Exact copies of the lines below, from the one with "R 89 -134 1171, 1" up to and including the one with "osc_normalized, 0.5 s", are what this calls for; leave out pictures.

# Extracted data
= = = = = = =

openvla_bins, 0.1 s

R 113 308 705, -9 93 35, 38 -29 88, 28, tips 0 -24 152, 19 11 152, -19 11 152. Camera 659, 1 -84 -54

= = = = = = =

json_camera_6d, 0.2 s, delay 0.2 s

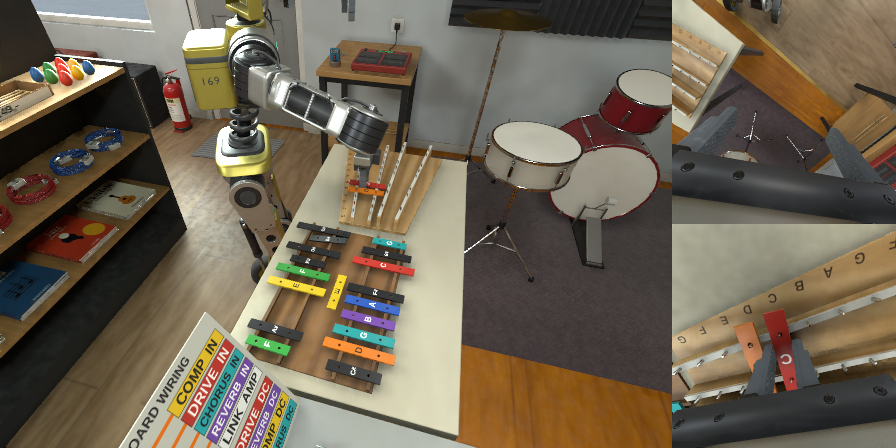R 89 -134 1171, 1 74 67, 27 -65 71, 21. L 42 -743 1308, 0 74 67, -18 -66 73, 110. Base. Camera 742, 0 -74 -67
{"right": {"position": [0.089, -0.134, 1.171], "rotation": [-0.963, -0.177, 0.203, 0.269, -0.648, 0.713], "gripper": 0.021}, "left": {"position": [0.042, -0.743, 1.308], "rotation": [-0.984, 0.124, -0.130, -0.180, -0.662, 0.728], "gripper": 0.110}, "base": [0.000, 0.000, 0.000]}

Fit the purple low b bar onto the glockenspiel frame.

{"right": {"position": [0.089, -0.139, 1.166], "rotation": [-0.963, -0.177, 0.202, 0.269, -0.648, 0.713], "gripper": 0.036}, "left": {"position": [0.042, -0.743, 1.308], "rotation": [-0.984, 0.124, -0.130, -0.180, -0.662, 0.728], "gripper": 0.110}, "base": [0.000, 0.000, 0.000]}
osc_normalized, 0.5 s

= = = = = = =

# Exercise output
R 89 -134 1171, 1 74 67, 27 -65 71, 21. L 42 -743 1308, 0 74 67, -18 -66 73, 110. Base. Camera 742, 0 -74 -67
{"right": {"position": [0.089, -0.134, 1.171], "rotation": [-0.963, -0.177, 0.203, 0.269, -0.648, 0.713], "gripper": 0.021}, "left": {"position": [0.042, -0.743, 1.308], "rotation": [-0.984, 0.124, -0.130, -0.180, -0.662, 0.728], "gripper": 0.110}, "base": [0.000, 0.000, 0.000]}

Fit the purple low b bar onto the glockenspiel frame.

{"right": {"position": [0.089, -0.139, 1.166], "rotation": [-0.963, -0.177, 0.202, 0.269, -0.648, 0.713], "gripper": 0.036}, "left": {"position": [0.042, -0.743, 1.308], "rotation": [-0.984, 0.124, -0.130, -0.180, -0.662, 0.728], "gripper": 0.110}, "base": [0.000, 0.000, 0.000]}
osc_normalized, 0.5 s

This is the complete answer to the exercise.